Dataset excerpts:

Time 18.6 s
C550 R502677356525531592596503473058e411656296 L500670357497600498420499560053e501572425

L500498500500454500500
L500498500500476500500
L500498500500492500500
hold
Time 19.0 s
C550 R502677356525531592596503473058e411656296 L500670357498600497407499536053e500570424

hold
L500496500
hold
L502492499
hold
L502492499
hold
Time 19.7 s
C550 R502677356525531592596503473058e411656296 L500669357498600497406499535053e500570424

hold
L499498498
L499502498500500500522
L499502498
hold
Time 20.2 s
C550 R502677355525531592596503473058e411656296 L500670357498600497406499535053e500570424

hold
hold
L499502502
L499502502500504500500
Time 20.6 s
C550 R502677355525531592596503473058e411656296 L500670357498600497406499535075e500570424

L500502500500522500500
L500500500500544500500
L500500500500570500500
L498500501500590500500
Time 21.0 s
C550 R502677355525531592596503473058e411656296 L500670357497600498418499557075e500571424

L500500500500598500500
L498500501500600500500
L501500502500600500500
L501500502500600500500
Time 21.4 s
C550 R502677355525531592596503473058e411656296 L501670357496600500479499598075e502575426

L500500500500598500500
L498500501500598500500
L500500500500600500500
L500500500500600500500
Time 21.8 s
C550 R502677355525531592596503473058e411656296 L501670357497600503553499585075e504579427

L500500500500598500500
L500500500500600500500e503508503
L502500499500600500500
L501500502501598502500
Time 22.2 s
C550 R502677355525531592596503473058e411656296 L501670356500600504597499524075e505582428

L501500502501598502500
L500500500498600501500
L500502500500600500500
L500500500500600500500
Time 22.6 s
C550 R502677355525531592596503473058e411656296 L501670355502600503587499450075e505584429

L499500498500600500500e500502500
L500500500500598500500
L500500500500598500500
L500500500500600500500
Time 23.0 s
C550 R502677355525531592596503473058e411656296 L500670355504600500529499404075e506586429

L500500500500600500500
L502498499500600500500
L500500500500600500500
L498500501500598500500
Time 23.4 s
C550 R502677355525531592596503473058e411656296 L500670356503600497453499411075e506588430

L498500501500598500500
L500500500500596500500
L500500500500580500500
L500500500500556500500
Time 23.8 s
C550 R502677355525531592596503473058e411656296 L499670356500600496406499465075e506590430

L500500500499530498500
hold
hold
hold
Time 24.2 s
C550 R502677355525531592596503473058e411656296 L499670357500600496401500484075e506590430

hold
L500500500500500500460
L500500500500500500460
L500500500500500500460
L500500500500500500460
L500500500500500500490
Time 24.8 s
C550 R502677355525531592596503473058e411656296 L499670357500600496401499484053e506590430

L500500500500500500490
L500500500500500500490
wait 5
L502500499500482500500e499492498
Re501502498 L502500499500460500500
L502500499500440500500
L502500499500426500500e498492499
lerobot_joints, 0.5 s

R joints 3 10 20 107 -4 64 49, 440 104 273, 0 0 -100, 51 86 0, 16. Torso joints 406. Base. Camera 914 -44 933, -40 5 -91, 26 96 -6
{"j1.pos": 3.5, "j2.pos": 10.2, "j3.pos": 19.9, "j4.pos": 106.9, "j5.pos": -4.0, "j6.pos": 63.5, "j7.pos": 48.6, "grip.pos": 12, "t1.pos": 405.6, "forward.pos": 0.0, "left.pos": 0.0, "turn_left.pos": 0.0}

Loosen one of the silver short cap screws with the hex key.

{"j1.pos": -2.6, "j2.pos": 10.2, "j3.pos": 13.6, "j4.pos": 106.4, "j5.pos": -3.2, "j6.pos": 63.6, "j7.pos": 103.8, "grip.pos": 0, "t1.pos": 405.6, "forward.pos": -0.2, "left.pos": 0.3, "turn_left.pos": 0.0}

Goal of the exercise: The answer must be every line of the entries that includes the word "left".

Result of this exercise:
{"j1.pos": 3.5, "j2.pos": 10.2, "j3.pos": 19.9, "j4.pos": 106.9, "j5.pos": -4.0, "j6.pos": 63.5, "j7.pos": 48.6, "grip.pos": 12, "t1.pos": 405.6, "forward.pos": 0.0, "left.pos": 0.0, "turn_left.pos": 0.0}
{"j1.pos": -2.6, "j2.pos": 10.2, "j3.pos": 13.6, "j4.pos": 106.4, "j5.pos": -3.2, "j6.pos": 63.6, "j7.pos": 103.8, "grip.pos": 0, "t1.pos": 405.6, "forward.pos": -0.2, "left.pos": 0.3, "turn_left.pos": 0.0}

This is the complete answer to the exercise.